The easiest roses to grow for pure personal pleasure are the floribunda types that form clusters of roses.

``Floribundas take the cold weather better,'' says Leon, a longtime member of the Tidewater Rose Society.

If you want to grow great roses, Leon suggests you put them in a bed all together so it's easy to attend to their needs. Roses need excellent drainage so check how your soil deals with water. To check drainage, dig a hole 12 to 18 inches deep and fill it with water. The water should drain out in 30 or 40 minutes. If it doesn't, you have a drainage problem and should build raised beds for your roses, says Leon.

Establish your rose garden with a mixture of one-third compost, one-third sand and one-third topsoil. Work lots of humus into trenches in the bed and not just into small planting holes encircling the rose bushes, says Leon.

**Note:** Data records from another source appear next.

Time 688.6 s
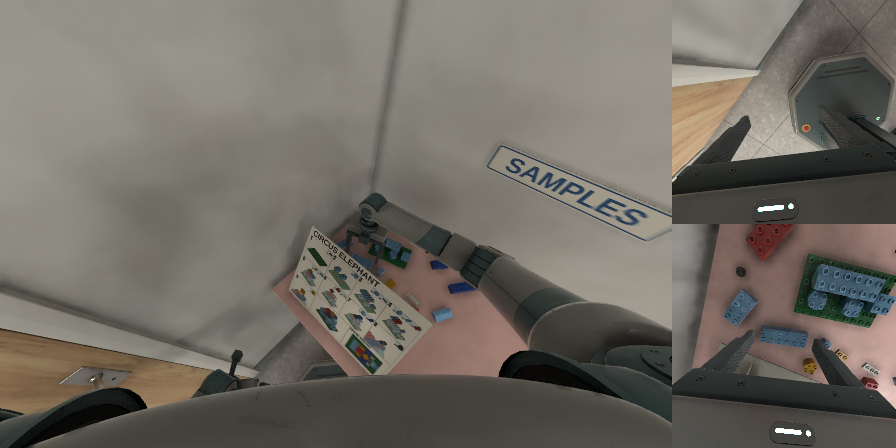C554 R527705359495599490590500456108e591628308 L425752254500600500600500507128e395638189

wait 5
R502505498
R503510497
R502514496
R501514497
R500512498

If you put humus in just circles around the plant and you have a drainage problem with hard clay elsewhere, the water will form a well around your plants' roots and drown them.

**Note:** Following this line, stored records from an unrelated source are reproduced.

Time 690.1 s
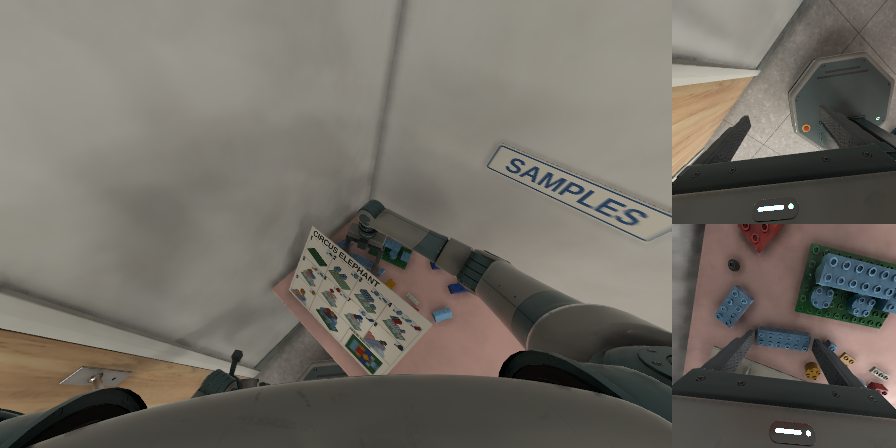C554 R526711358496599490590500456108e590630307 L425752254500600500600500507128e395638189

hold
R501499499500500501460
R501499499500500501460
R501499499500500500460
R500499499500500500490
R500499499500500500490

Leon makes his own compost with grass clippings, apple cores, banana and potato peelings. The more humus you add, the better, says Leon.

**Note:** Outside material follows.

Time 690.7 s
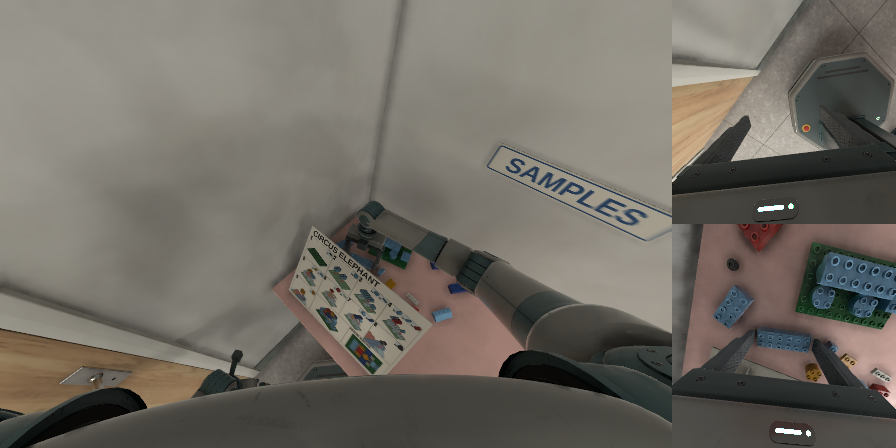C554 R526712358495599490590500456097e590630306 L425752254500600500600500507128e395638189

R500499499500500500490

Each spring, Leon also removes all the old mulch around his roses so the soil can warm in the sun until June. During that time, the robins eat any larvae, eggs or insects hanging around the plants. Come June, he mulches with pine straw, compost from a riding stable, pine bark or shredded bark - anything to keep the moisture intact. He sprays every seven days, switching around with various fungicides.

If you want to talk roses with Leon, you can always find him at Wedgwood Garden Center, 1806 East Little Creek Road, Norfolk, where he works full-time six days a week February through Thanksgiving. He's been there 10 years, helping people pick out roses and giving them his rosy words of wisdom.

His favorite roses?

Olympiad for red, Touch of Class for orange-pink, Double Delight for red-white, St. Patrick for yellow, Elina for yellow-white and Bride's Dream for light pink.

``Everyone ought to have a Double Delight,'' says Leon. ``You take one blossom of that to a hospital and you'll get more smiles and nice words about it than anything else.

``There's nothin' prettier than a rose.''

ROSE TYPES

Hybrid teas - long stems, single blooms.

Floribundas - clusters of blooms on small bush.

Grandifloras - clusters of blooms on long stems on large bush.

Miniatures - plants 6-18 inches tall with small leaves and flowers.

David Austin or English tea - smell of old-fashioned roses and bright colors of hybrid teas.

Old garden - noted for fragrance, soft pleasing color and old-fashioned form with many, many petals.

Shrub - rugosas, polyanthas and landscape roses.

Climbers - long canes good for fences, trellises.

For information on local rose societies, see the calendar, page 36.

RECIPES FOR ROYAL ROSES

Feeding roses is crucial. Here is what some local gardeners do:

* Many members of local rose societies use Mills Magic EasyFeed Rose Mix, an organic fertilizer. Locally, it's sold at Smithfield Gardens, 238-2511; Gardens in a Flowerpot, 489-8972. Call Mills Magic, (800) 845-2325; e-mail beaty@wingnet.net; web site: www.millsmix.com

Mary Harrison has 50 rose bushes in her Newport News yard and for years she has given them a spring tonic that gets them off to a good start for the growing season. First she prunes her bushes, then mixes the formula and spreads it around each bush, working it into the soil. The recipe she found years ago in a publication from the American Rose Society goes like this: 1/2 cup bone meal, 1/2 cup dried blood, 3 cups alfalfa meal, 1/2 cup dry wood ash, 1/4 cup Epsom salt, 2 cups 10-10-10 fertilizer and 2 cups cottonseed or soybean meal. She looked everywhere for the alfalfa meal and finally found it at Clark Feed Co. on Big Bethel Road in Hampton. You can estimate how much of each you need by using the rough rule that a pound of the ingredient equals about one pint, she says. Then she puts the roses on two-week feedings of a water-soluble rose food along with fish emulsion added about once a month. Midsummer, the roses get another dose of Epsom salt dissolved in water.

* Water - an inch a week - and organic fertilizer make good roses, says Stanley Kosidlak of Hampton.